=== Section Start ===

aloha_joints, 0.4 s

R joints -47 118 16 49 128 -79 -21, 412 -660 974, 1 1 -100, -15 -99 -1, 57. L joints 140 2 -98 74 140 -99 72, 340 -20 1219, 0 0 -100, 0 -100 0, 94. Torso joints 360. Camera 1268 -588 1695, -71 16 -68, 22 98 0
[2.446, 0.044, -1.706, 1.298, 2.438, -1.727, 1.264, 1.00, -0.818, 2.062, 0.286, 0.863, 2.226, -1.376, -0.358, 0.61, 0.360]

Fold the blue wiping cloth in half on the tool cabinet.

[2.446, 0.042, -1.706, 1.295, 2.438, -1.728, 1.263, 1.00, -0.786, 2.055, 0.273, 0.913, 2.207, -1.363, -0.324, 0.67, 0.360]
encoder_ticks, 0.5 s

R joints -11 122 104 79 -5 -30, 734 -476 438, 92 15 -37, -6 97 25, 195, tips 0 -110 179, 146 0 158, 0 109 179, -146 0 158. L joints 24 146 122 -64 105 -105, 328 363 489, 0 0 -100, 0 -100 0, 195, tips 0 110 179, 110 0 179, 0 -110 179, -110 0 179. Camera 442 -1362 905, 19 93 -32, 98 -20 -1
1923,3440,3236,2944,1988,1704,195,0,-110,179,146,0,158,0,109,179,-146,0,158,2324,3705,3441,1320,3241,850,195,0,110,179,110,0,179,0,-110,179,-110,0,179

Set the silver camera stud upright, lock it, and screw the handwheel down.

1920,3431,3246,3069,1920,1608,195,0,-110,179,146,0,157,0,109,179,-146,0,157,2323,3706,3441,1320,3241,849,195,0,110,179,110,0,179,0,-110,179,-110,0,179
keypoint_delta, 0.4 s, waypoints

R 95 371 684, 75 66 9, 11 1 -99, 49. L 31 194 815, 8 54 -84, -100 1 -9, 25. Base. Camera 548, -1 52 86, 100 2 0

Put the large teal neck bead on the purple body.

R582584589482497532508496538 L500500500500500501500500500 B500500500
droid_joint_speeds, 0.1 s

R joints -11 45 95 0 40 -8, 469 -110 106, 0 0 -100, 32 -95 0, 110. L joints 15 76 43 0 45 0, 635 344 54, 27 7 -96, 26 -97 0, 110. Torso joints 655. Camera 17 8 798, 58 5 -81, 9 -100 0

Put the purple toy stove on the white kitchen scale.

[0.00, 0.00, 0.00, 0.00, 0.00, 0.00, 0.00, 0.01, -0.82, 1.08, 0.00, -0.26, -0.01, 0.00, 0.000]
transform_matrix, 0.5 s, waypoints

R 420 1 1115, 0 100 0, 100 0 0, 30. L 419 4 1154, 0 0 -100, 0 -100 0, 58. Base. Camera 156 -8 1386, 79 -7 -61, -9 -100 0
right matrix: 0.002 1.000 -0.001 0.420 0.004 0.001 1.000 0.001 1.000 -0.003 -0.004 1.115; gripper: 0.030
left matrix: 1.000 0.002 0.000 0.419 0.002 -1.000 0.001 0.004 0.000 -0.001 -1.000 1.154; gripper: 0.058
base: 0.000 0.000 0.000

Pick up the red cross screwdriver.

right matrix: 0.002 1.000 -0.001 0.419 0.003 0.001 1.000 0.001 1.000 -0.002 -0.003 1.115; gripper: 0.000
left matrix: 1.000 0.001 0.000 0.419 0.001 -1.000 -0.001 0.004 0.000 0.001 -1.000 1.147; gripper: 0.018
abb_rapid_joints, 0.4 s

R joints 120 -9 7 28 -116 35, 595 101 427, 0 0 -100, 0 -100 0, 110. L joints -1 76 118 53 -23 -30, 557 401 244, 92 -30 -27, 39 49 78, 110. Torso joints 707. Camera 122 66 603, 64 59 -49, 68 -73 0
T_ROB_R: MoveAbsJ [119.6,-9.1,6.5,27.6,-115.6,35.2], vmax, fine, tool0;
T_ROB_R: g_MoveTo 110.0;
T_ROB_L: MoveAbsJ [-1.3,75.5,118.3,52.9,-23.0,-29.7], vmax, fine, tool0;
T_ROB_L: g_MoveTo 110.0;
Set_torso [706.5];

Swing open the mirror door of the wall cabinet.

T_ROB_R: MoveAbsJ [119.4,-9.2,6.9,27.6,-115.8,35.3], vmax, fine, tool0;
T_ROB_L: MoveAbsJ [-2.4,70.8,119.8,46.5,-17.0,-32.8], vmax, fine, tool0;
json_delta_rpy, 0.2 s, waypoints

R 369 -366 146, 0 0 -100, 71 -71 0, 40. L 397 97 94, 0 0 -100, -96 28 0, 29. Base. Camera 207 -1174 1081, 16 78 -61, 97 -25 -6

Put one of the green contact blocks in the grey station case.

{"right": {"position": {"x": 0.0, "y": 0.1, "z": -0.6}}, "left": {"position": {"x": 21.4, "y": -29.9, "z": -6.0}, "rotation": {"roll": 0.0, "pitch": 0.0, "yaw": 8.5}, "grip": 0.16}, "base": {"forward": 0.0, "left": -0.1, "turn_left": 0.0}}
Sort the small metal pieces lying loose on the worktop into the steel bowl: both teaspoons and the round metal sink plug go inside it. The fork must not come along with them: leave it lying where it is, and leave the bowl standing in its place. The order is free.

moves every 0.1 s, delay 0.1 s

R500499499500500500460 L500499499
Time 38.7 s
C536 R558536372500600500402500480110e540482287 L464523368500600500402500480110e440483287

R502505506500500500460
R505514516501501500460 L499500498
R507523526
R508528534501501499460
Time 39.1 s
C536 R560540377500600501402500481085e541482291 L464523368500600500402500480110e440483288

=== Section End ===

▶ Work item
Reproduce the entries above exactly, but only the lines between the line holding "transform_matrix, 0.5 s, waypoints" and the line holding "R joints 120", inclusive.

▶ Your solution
transform_matrix, 0.5 s, waypoints

R 420 1 1115, 0 100 0, 100 0 0, 30. L 419 4 1154, 0 0 -100, 0 -100 0, 58. Base. Camera 156 -8 1386, 79 -7 -61, -9 -100 0
right matrix: 0.002 1.000 -0.001 0.420 0.004 0.001 1.000 0.001 1.000 -0.003 -0.004 1.115; gripper: 0.030
left matrix: 1.000 0.002 0.000 0.419 0.002 -1.000 0.001 0.004 0.000 -0.001 -1.000 1.154; gripper: 0.058
base: 0.000 0.000 0.000

Pick up the red cross screwdriver.

right matrix: 0.002 1.000 -0.001 0.419 0.003 0.001 1.000 0.001 1.000 -0.002 -0.003 1.115; gripper: 0.000
left matrix: 1.000 0.001 0.000 0.419 0.001 -1.000 -0.001 0.004 0.000 0.001 -1.000 1.147; gripper: 0.018
abb_rapid_joints, 0.4 s

R joints 120 -9 7 28 -116 35, 595 101 427, 0 0 -100, 0 -100 0, 110. L joints -1 76 118 53 -23 -30, 557 401 244, 92 -30 -27, 39 49 78, 110. Torso joints 707. Camera 122 66 603, 64 59 -49, 68 -73 0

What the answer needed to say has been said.